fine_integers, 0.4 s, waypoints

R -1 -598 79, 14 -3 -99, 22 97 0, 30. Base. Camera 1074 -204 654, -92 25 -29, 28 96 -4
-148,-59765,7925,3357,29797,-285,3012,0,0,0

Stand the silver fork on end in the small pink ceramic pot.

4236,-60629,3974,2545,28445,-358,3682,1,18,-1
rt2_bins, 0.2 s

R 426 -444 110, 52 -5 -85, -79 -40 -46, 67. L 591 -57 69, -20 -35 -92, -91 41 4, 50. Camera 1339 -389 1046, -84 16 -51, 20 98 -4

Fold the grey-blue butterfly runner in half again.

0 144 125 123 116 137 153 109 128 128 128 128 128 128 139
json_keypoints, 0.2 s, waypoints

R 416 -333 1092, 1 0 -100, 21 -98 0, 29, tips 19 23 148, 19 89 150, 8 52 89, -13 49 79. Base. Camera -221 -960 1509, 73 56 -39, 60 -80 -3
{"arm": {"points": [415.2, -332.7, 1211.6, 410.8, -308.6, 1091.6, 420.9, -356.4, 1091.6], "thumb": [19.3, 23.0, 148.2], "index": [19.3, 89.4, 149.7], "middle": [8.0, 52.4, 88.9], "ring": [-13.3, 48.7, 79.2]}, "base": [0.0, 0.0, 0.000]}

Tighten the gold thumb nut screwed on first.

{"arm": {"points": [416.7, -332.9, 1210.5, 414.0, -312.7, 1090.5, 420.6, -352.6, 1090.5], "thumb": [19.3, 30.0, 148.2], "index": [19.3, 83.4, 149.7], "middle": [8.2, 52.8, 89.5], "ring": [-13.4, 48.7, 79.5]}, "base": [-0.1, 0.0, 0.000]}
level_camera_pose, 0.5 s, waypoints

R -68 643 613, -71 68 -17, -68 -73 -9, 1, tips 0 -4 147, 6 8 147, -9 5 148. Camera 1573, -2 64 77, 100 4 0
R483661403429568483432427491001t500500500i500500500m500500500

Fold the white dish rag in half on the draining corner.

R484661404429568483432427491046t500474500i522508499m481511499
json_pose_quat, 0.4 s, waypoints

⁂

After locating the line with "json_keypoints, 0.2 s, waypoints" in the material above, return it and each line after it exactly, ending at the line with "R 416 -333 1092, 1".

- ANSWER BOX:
json_keypoints, 0.2 s, waypoints

R 416 -333 1092, 1 0 -100, 21 -98 0, 29, tips 19 23 148, 19 89 150, 8 52 89, -13 49 79. Base. Camera -221 -960 1509, 73 56 -39, 60 -80 -3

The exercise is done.